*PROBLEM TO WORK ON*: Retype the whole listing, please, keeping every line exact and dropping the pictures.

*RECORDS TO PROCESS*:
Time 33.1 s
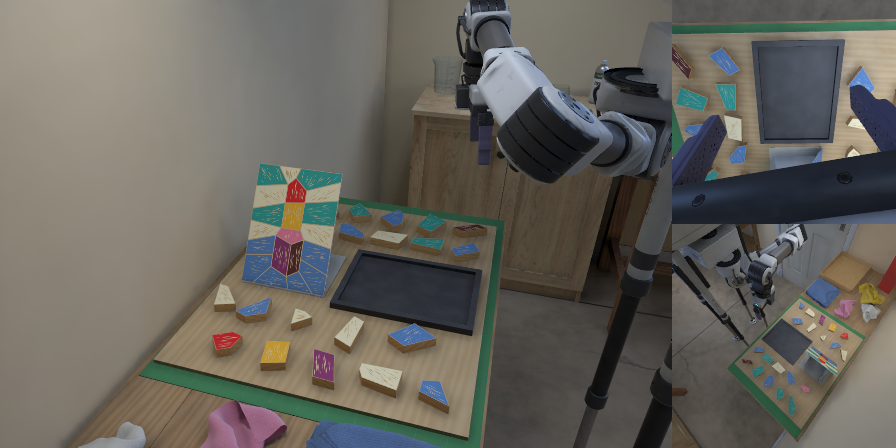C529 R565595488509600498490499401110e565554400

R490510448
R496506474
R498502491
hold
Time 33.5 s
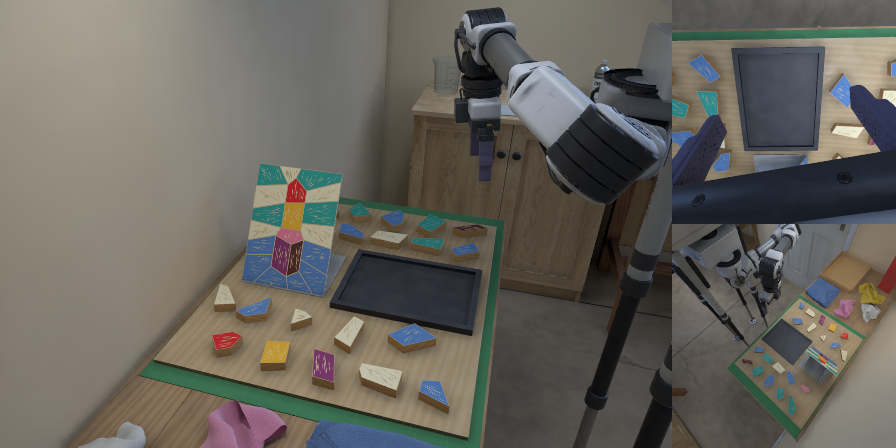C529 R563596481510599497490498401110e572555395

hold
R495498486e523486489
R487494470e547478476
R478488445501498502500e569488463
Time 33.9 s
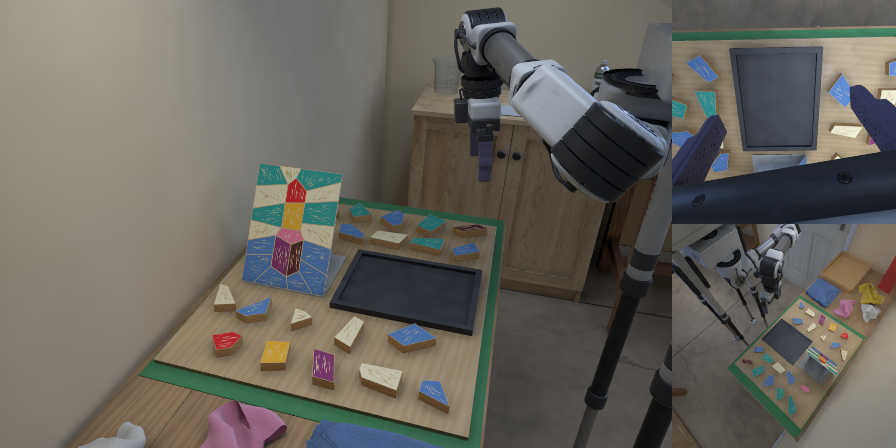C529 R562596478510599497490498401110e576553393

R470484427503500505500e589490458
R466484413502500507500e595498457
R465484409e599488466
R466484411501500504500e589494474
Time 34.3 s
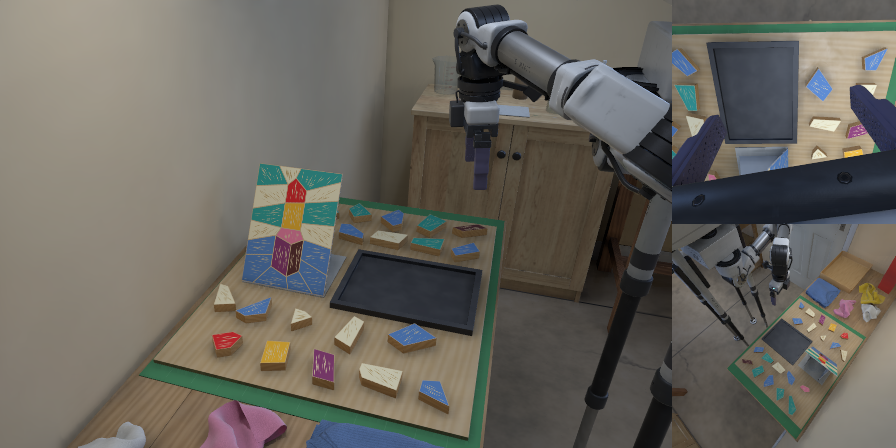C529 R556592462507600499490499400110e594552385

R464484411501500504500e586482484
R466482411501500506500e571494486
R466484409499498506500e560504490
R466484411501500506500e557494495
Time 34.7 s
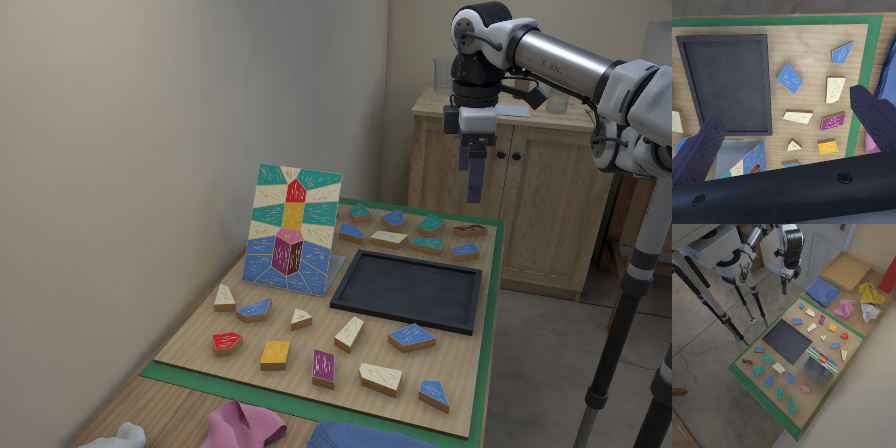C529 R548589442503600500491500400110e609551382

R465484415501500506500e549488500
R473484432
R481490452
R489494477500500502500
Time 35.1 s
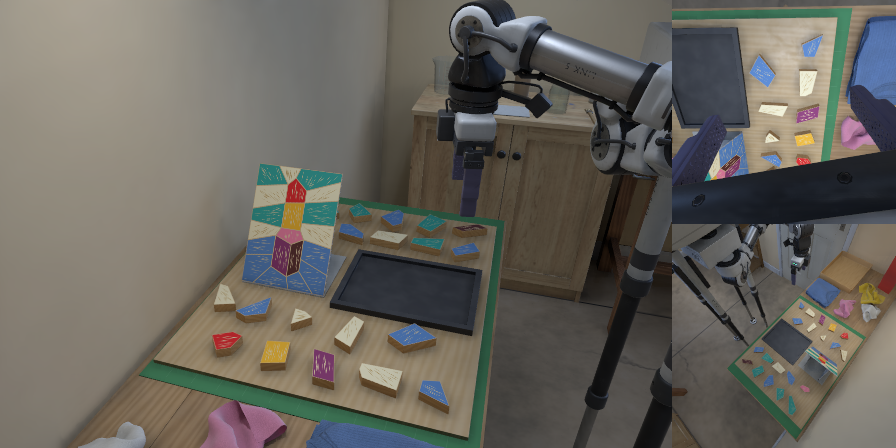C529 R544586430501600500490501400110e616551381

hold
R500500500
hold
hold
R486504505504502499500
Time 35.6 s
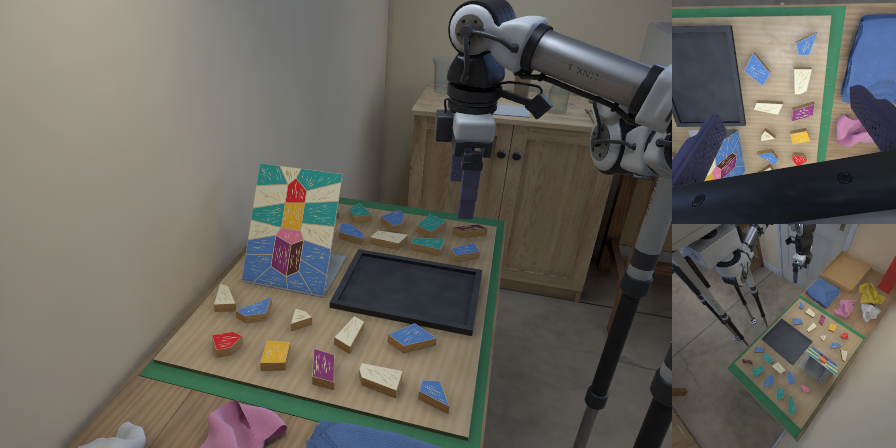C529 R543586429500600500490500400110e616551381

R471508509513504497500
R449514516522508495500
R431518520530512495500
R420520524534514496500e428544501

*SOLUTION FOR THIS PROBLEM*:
Time 33.1 s
C529 R565595488509600498490499401110e565554400

R490510448
R496506474
R498502491
hold
Time 33.5 s
C529 R563596481510599497490498401110e572555395

hold
R495498486e523486489
R487494470e547478476
R478488445501498502500e569488463
Time 33.9 s
C529 R562596478510599497490498401110e576553393

R470484427503500505500e589490458
R466484413502500507500e595498457
R465484409e599488466
R466484411501500504500e589494474
Time 34.3 s
C529 R556592462507600499490499400110e594552385

R464484411501500504500e586482484
R466482411501500506500e571494486
R466484409499498506500e560504490
R466484411501500506500e557494495
Time 34.7 s
C529 R548589442503600500491500400110e609551382

R465484415501500506500e549488500
R473484432
R481490452
R489494477500500502500
Time 35.1 s
C529 R544586430501600500490501400110e616551381

hold
R500500500
hold
hold
R486504505504502499500
Time 35.6 s
C529 R543586429500600500490500400110e616551381

R471508509513504497500
R449514516522508495500
R431518520530512495500
R420520524534514496500e428544501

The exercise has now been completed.